На пленуме писатели поделились на группы. Мы оба с радостью встретили грузин: Паоло Яшвили, Тициана Табидзе с женой, Леонидзе, Чиковани, и все время были вместе, вместе осматривали город и до полуночи засиживались, читая стихи. Меня удивило тогда, что каждый выступавший, начиная говорить о литературе, съезжал на Пастернака. Большинство говорило, что Пастернак величайший поэт эпохи, и когда Борис Леонидович вышел на эстраду, весь зал поднялся и долго аплодировал, не давая ему говорить[48]. Но в зале были и его враги, например венгерский писатель Гидаш, который утверждал, что Пастернак не первый поэт эпохи, а средний. А также выступил Эйдеман[49], латышский писатель, который сказал: «Пастернак действительно большой мастер, но везет только один вагон, в то время как мог бы вести целый состав»[50].
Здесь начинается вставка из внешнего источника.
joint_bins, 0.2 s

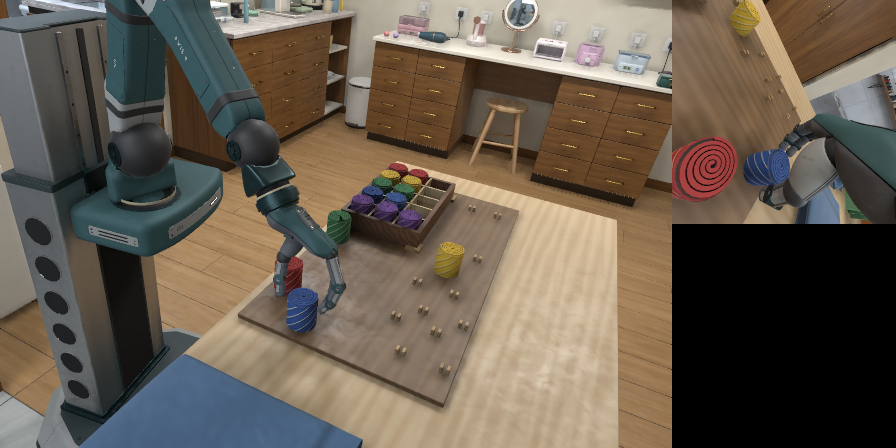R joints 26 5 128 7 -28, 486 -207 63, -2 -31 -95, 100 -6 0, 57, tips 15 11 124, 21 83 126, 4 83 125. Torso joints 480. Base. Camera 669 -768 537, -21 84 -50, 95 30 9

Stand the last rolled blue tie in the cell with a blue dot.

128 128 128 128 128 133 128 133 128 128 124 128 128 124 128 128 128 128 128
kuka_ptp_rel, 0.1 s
Как всегда, речь Бориса Леонидовича была зажигательна и подчас рискованна. Едучи обратно в Москву, Борис Леонидович возмущался безумной тратой денег на банкеты и дорогую кормежку, и все для того, чтобы выяснить вопрос, какое место он занимает в литературе. Он мне сказал, что никогда не интересовался тем, какое место он занимает, настоящий художник не должен иметь ощущения своего места, и он не понимает выступления товарищей.
Вскоре после нашего возвращения в Москву в Союзе писателей состоялось собрание писателей. Я на нем была. Выступление Бориса Леонидовича снова было рискованным. Он говорил, в частности, что пора прекратить банкеты, все не так весело, как кажется, и государство не в таком состоянии, чтобы тратить на писателей столько лишних денег.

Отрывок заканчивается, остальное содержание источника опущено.